19* And all the houses also of the high places that were in the cities of Samaria, which the kings of Israel had made to provoke the LORD to anger, Josiah took away, and did to them according to all the acts that he had done in Bethel.
 20* And he slew all the priests of the high places that were there upon the altars, and burned men's bones upon them, and returned to Jerusalem.
 21 And the king commanded all the people, saying, Keep the passover unto the LORD your God, as it is written in the book of this covenant.
 22* Surely there was not holden such a passover from the days of the judges that judged Israel, nor in all the days of the kings of Israel, nor of the kings of Judah;
 23 But in the eighteenth year of king Josiah, wherein this passover was holden to the LORD in Jerusalem.

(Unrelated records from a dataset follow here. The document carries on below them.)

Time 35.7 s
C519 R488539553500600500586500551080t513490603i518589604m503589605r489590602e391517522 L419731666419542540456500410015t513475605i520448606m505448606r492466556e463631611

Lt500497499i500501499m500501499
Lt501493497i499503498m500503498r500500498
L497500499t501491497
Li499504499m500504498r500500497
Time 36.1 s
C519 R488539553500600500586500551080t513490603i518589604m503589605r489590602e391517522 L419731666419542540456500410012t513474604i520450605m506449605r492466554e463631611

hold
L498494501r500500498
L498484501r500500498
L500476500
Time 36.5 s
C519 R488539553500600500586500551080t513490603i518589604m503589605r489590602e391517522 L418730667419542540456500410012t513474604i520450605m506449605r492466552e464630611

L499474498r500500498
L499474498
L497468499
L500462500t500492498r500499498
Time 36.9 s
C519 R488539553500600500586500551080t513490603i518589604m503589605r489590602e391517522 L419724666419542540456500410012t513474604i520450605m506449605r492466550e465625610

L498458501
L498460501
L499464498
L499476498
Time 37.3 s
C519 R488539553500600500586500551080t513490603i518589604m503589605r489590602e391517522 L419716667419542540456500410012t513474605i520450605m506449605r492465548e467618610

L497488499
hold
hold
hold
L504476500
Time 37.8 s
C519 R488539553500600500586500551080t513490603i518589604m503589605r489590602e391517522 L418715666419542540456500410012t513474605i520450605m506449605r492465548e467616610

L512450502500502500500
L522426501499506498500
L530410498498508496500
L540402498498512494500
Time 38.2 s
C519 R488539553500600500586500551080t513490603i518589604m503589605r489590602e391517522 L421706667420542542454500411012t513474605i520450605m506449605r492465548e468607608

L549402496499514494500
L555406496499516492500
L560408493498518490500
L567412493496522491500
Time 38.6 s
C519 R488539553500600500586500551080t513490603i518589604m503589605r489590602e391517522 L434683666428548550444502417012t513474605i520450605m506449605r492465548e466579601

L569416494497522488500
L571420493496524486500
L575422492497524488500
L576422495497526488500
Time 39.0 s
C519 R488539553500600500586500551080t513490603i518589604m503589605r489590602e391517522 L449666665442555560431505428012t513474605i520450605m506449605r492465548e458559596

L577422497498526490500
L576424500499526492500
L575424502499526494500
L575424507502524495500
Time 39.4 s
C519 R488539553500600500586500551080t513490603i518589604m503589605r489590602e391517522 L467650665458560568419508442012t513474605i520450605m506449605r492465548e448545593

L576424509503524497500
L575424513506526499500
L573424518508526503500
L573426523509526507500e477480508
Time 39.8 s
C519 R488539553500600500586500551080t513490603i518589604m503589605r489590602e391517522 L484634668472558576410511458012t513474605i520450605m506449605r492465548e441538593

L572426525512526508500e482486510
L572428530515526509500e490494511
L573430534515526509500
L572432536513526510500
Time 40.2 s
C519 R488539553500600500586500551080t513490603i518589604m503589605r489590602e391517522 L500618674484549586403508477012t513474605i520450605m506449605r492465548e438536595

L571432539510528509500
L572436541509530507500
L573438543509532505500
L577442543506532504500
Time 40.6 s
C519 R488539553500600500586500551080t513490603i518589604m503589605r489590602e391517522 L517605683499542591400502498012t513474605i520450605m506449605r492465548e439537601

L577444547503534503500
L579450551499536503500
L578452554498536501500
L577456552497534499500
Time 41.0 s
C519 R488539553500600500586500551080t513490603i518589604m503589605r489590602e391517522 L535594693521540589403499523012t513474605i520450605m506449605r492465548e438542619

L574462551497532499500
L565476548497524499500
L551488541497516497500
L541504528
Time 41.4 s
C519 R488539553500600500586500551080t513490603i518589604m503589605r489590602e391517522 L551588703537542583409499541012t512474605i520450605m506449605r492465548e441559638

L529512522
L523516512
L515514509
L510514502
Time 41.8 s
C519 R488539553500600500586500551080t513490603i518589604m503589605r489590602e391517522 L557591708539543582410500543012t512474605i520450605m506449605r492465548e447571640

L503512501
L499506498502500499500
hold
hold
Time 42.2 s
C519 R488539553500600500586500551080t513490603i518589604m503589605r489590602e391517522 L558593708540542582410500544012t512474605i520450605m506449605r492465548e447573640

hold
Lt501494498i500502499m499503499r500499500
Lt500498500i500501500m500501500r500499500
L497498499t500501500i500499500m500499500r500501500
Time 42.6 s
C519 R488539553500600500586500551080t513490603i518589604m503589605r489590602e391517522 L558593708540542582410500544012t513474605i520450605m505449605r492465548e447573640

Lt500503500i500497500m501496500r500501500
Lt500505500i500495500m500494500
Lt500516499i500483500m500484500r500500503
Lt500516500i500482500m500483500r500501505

24* Moreover the workers with familiar spirits, and the wizards, and the images, and the idols, and all the abominations that were spied in the land of Judah and in Jerusalem, did Josiah put away, that he might perform the words of the law which were written in the book that Hilkiah the priest found in the house of the LORD.
 
Every idolatrous practice that God hated, Josiah destroyed. He was thorough in his removal of the things despised by the Lord. This should be our motivation as well. We want to have hearts that are zealous for the things that are pleasing to the Lord. We want to be driven to see every corruption of our old natures crucified.
 
Now, here’s the punch line for this whole exposition on Josiah. 2nd Kings 22 states:
 
18 But to the king of Judah which sent you to enquire of the LORD, thus shall ye say to him, Thus saith the LORD God of Israel, As touching the words which thou hast heard;
 19* Because thine heart was tender, and thou hast humbled thyself before the LORD, when thou heardest what I spake against this place, and against the inhabitants thereof, that they should become a desolation and a curse, and hast rent thy clothes, and wept before me; I also have heard thee, saith the LORD.
 
Josiah had a tender heart. But here’s the thing. The name Josiah means, “Whom Jehovah heals.” Josiah is a type of those whom the Lord heals that they might love and serve Him with a whole heart. Josiah becomes a type of the body of Christ, those who are appropriating the new heart that God promised in the passages in Ezekiel. He is a type of those to whom it is prophesied, “I will write My laws upon their hearts and in their minds…” 
 
This granting of a healed heart, the fulfillment of the passages we read concerning a new heart, do not come automatically. If that were the case, every Christian would have already experienced it, and all would be in a mature state. But we know this is not so. It’s in a people that see their shortcomings, who cry to the Lord for the capacity to serve Him fully that He begins the creative work that produces His heart within them. Because really, a healed heart is just an expression for His heart, His nature, reproduced in us.